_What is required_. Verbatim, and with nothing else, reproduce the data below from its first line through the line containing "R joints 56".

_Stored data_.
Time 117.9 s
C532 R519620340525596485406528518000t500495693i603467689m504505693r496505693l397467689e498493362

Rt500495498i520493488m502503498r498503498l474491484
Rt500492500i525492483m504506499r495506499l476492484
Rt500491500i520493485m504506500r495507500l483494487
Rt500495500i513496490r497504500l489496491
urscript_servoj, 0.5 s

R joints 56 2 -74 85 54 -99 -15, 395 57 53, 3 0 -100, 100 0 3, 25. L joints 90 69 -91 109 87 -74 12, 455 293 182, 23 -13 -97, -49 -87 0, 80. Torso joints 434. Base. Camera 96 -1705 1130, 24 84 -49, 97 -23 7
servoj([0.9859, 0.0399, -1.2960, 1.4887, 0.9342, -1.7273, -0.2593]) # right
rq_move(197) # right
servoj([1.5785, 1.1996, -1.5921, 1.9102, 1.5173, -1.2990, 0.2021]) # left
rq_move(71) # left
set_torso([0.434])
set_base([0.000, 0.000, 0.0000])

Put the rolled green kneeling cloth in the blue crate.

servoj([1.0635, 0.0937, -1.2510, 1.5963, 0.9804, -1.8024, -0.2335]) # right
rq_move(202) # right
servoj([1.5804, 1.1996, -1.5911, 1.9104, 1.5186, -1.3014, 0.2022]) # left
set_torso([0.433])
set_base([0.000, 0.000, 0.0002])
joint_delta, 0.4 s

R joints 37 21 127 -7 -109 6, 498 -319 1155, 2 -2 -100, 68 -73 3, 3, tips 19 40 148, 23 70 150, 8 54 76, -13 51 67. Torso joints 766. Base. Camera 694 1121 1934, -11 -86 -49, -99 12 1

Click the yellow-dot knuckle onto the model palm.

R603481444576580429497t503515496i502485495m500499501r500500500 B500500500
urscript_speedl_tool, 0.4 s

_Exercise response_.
Time 117.9 s
C532 R519620340525596485406528518000t500495693i603467689m504505693r496505693l397467689e498493362

Rt500495498i520493488m502503498r498503498l474491484
Rt500492500i525492483m504506499r495506499l476492484
Rt500491500i520493485m504506500r495507500l483494487
Rt500495500i513496490r497504500l489496491
urscript_servoj, 0.5 s

R joints 56 2 -74 85 54 -99 -15, 395 57 53, 3 0 -100, 100 0 3, 25. L joints 90 69 -91 109 87 -74 12, 455 293 182, 23 -13 -97, -49 -87 0, 80. Torso joints 434. Base. Camera 96 -1705 1130, 24 84 -49, 97 -23 7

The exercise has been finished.